For years, health enthusiasts have championed natural sweeteners over traditional refined sugar, citing their low-calorie and minimal impact on blood sugar levels.
Monk fruit extract and stevia have emerged as leading alternatives, boasting impressive sweetness with virtually no calories or carbohydrates. However, emerging concerns suggest these popular substitutes may not be as benign as once thought.
What effect do monk fruit extract and stevia have on your body?
The monk fruit extract is renowned for being 150 to 200 times sweeter than sugar, while stevia, derived from the stevia plant, is 200 to 300 times sweeter. Both options have been praised for their ability to avoid spikes in blood sugar levels, making them favourites among those watching their calorie intake. Yet, a recent wave of research is casting doubt on their long-term safety.
While monk fruit and stevia have been widely accepted, health experts are beginning to question their potential effects. Concerns include possible long-term metabolic impacts and other health risks that might not yet be fully understood. This has prompted some to reconsider their use and explore alternative sweeteners that might offer healthier profiles.
Healthier alternatives
Among these alternatives, coconut sugar has gained attention. Extracted from the sap of coconut palms, coconut sugar is praised for its low glycemic index, making it a viable option for those managing diabetes. It also contains essential minerals such as iron, zinc, calcium, and potassium, along with antioxidants and phytonutrients. This makes it not only a sweetener but a source of additional nutritional benefits.
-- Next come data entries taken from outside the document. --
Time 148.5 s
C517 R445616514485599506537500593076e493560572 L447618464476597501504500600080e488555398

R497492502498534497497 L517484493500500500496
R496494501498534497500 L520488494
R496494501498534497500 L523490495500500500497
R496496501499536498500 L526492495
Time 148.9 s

Dates, both in their whole form and as syrup, have long been used to sweeten foods. Despite being high in carbohydrates, dates are rich in antioxidants, fiber, and vital minerals like phosphorus, calcium, and magnesium. These attributes contribute to their reputation as a healthful alternative to refined sugars.
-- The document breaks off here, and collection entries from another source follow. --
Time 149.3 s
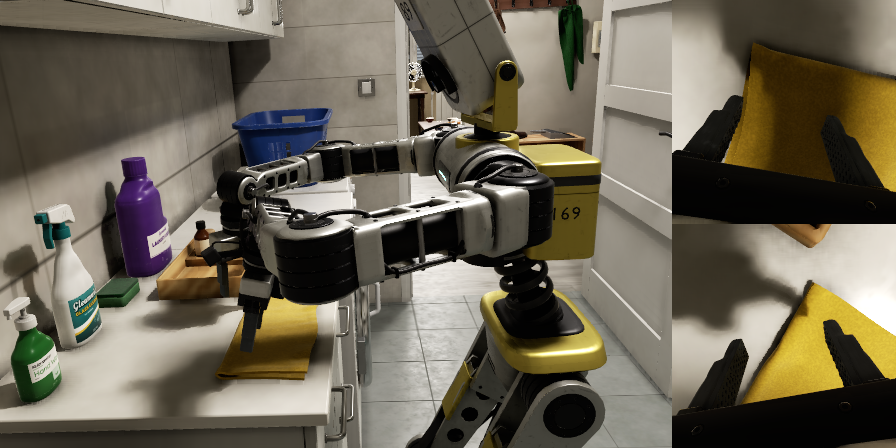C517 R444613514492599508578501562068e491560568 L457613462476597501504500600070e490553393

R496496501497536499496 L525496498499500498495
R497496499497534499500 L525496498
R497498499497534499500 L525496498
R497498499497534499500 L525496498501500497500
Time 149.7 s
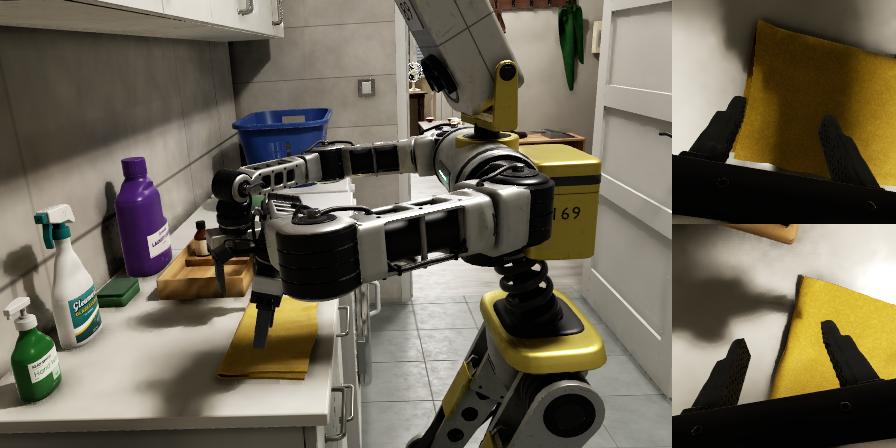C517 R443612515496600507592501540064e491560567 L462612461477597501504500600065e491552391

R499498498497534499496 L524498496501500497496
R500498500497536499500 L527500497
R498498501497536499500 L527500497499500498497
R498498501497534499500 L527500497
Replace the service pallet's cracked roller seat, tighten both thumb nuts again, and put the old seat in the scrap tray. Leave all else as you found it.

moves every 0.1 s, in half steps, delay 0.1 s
Maple syrup, extracted from maple tree sap, is another contender. It is often associated with indulgent breakfast foods, but when consumed in moderation, maple syrup provides a natural source of sweetness and nutrients. Its antioxidant content and lower glycemic index compared to refined sugar make it a promising substitute.
Agave nectar, known for its vegan-friendly status, is sweeter than sugar and features a low glycemic index. However, it’s important to note that agave nectar primarily consists of carbohydrates, despite having no fat, cholesterol, or sodium.
As consumers increasingly seek healthier alternatives to sugar, it is crucial to stay informed about the potential benefits and risks of each option. While monk fruit and stevia remain popular, diversifying one’s sweetener choices and considering new options like coconut sugar, dates, maple syrup, and agave nectar might provide not only variety but also better health outcomes in the long run.